I also had in mind, in my guidelines, the
wisdom of the brilliant Charlie Chaplin, in the moving character of the clown
Calvero. In his film Highlights (1952), Chaplin at one point makes the clown
Calvero say that “life is a beautiful, magnificent thing, even for a
jellyfish”. Yes, even for a jellyfish, a gelatinous invertebrate for whom
few will have any sympathy. I have always thought that this phrase, so simple,
should occupy a top place in our way of facing conflicts. Politics only makes
sense when it allows everyone to live in freedom and safety.
One of the great challenges of 2024 is to be
able to explain this understanding to the medusa, the life and work of the
United Nations in a language that certain leaders are able or forced to
understand. How can we say this in the perverse and sophistry patois that is
said in the Kremlin? How can we express this wisdom in progressive Hebrew or
Arabic with accents of peace? How can we make the speech of reconciliation
heard by people responsible for conflicts in other regions of the world, taking
into account that 2023 was a year of acceleration in multiple expressions of
hatred and radicalism?
We have two issues here that will need to be
clarified and resolved as quickly as possible.
First, anyone who doesn't understand Charlie
Chaplin and the value of life should not be at the head of a nation. The place
of war criminals is in The Hague or before a special court created for that
purpose, as happened in Yugoslavia or Rwanda. I say this, and I emphasize it,
so that there is no doubt, in my capacity as someone who was at the forefront
of the founding of the Arusha Court, in Tanzania, established to judge those
mainly responsible for the genocide that took place in Rwanda in 1994. The precedents
exist and those responsible for the massacres in Ukraine and the Middle East
know them. As criminals always fantasize, they may even think that they will
escape these trials. At the speed at which things are changing, they should not
be calm.
Second, the Secretary-General of the United
Nations must go far beyond humanitarian issues. Humanitarian assistance is
essential, without a doubt, and cannot be forgotten. But this is something
short-term and precarious, as there are many situations of need, tragedies are
enormous in various parts of the world, and resources are always scarce. The UN
Charter is above all about political solutions. The Secretary-General must
maintain tireless dialogue with the parties and present without further delay a
peace plan for Ukraine and another for Palestine. Plans that address the roots
of the problems, that are based on international law and that courageously
point out the political steps that the Security Council must consider.
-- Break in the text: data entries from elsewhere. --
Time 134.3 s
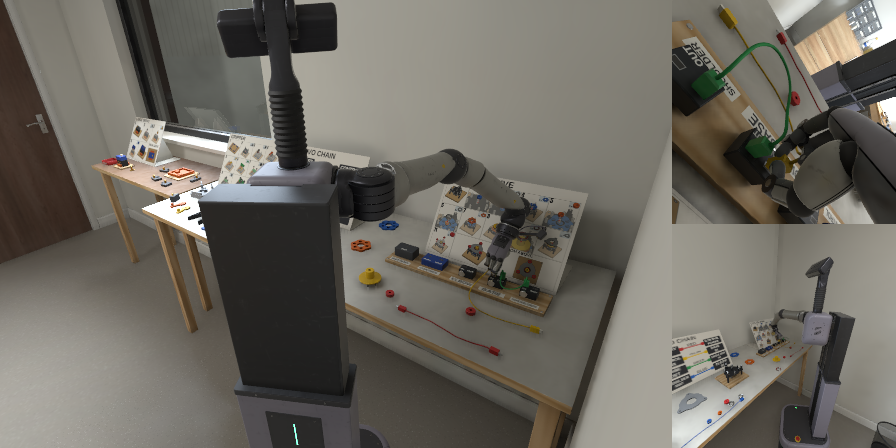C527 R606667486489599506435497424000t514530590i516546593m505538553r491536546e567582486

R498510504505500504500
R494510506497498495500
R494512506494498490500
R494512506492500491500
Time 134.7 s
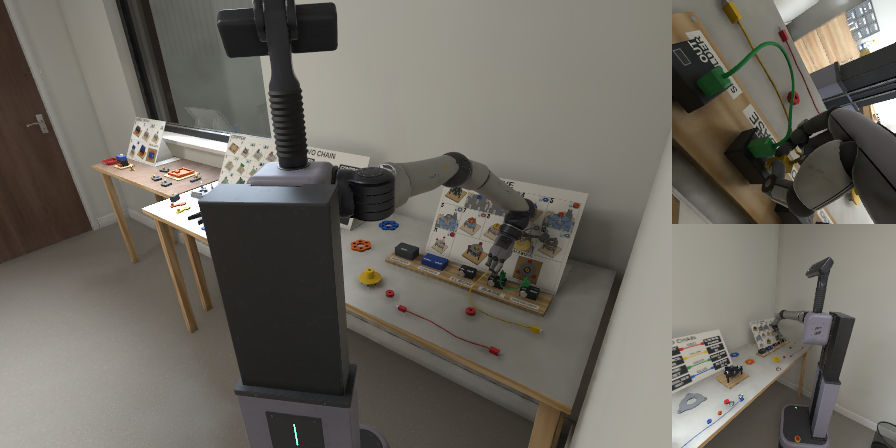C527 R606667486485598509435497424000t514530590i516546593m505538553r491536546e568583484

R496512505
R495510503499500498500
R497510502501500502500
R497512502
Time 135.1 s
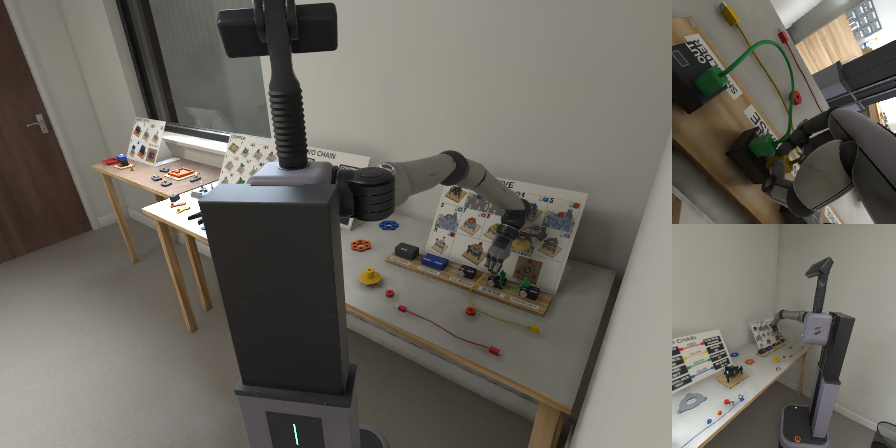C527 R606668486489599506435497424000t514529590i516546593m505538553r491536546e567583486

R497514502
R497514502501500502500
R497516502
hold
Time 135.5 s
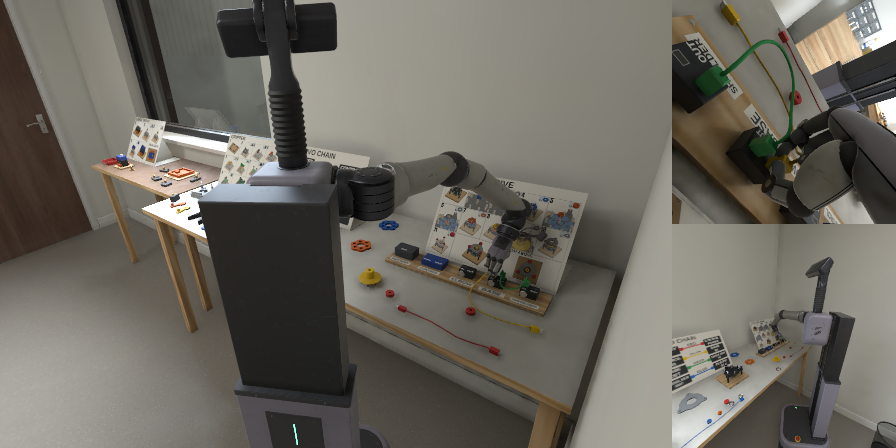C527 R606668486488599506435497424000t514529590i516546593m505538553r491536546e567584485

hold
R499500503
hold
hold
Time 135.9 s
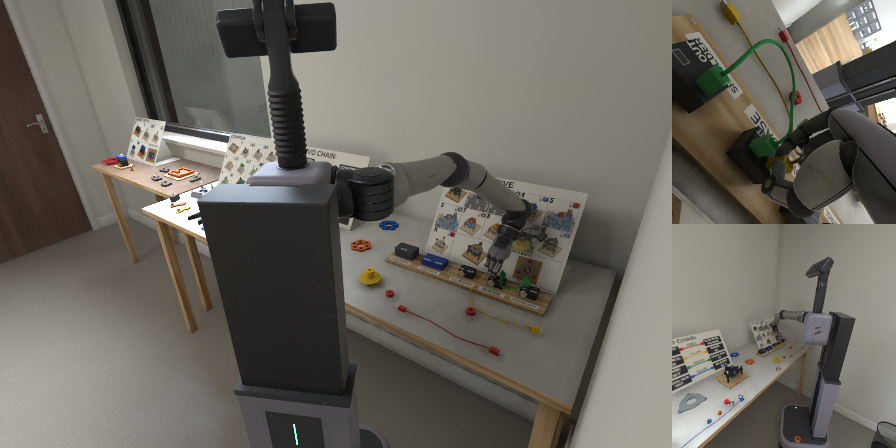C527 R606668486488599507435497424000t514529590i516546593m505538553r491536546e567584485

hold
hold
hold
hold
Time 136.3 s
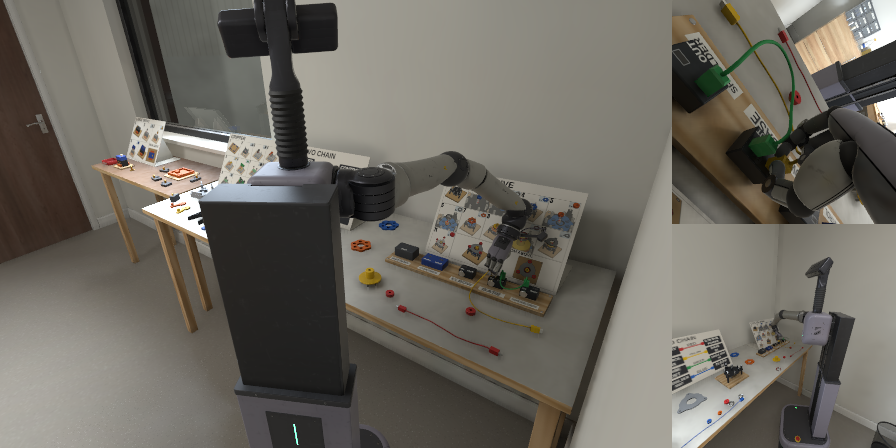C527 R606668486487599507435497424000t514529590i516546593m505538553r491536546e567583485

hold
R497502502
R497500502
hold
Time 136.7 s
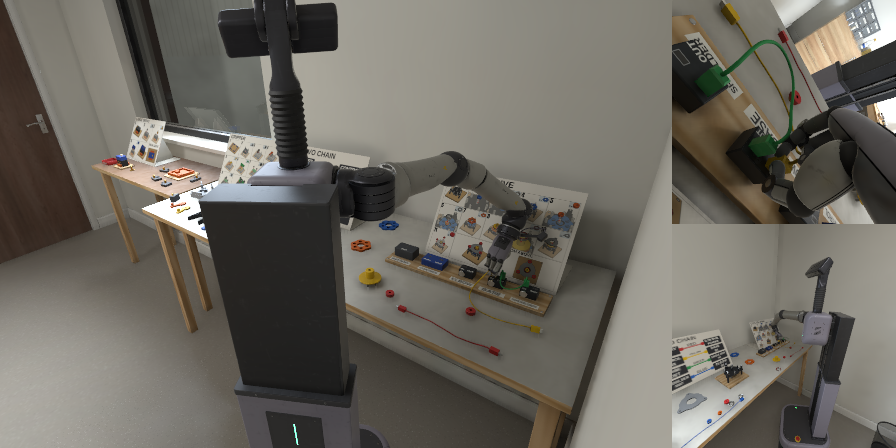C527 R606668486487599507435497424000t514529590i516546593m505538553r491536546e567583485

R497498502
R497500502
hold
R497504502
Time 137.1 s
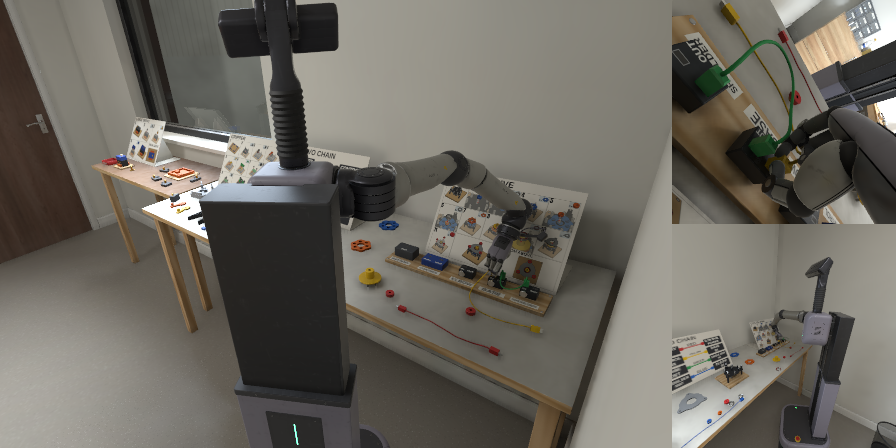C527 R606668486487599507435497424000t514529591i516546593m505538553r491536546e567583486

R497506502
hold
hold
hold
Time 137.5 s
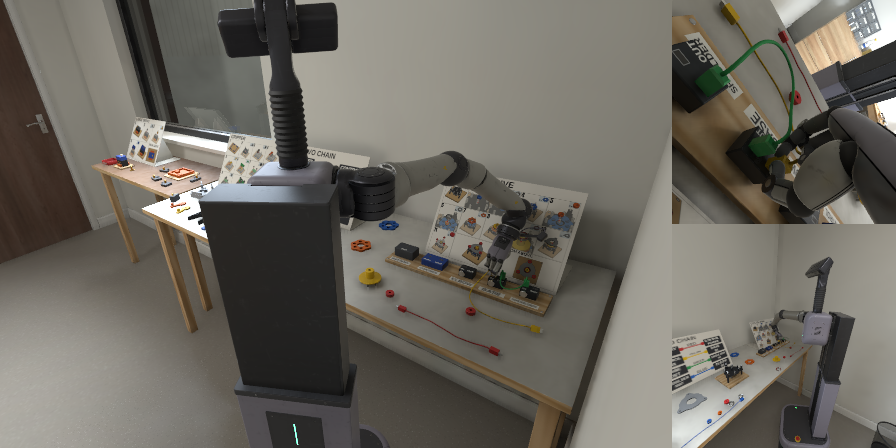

We have to rise to the very serious challenges
that lie ahead, in what has everything to be a crucial year in contemporary
history.
Published in Portuguese in today's edition of Diário de Notícias, Lisbon, 5 January 2024.
Thursday, 28 December 2023
Security Council Resolution 2720 on Gaza and its tragedy
1. The UN System, under the leadership of the SG, is fast moving to be ready to implement SC res. 2720. This should be acknowledged.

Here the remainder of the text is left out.